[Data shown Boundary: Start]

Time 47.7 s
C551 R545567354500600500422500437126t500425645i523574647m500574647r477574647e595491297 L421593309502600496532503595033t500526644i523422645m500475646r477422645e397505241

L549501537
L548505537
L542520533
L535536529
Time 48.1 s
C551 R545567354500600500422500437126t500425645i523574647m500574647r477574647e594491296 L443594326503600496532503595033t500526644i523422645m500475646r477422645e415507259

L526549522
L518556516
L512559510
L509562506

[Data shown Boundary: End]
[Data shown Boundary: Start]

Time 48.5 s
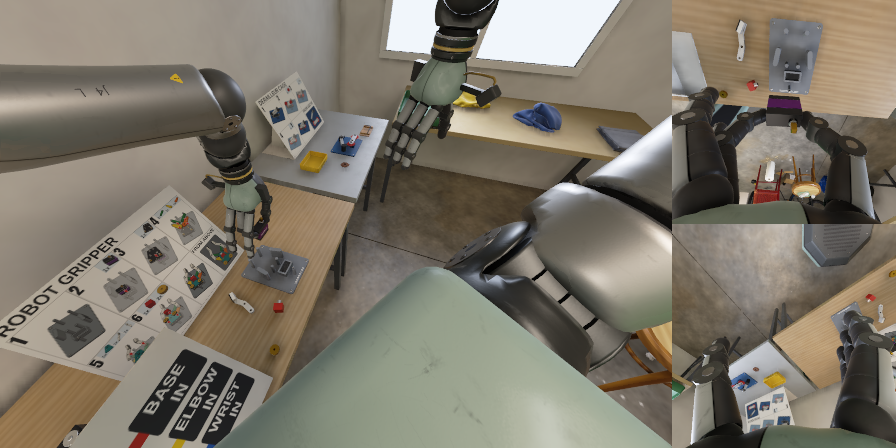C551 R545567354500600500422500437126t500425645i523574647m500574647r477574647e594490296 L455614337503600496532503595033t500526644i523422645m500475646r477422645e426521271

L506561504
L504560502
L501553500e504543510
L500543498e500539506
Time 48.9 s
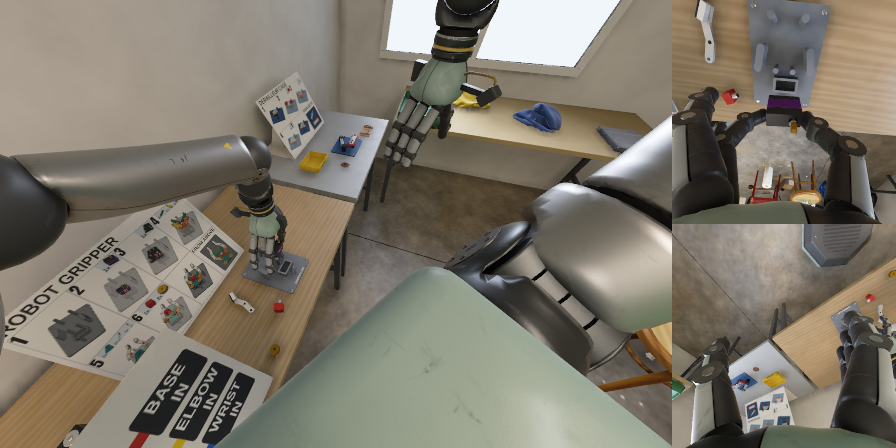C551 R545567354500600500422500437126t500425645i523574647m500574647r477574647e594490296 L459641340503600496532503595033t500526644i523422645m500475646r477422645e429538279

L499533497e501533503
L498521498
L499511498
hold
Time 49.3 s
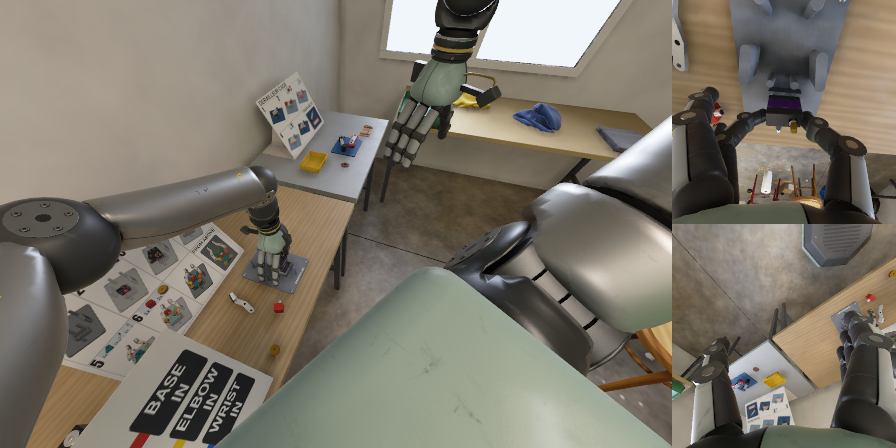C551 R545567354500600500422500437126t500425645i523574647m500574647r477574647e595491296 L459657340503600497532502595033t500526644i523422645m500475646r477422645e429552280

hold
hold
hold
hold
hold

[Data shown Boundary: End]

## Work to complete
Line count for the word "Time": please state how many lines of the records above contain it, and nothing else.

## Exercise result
5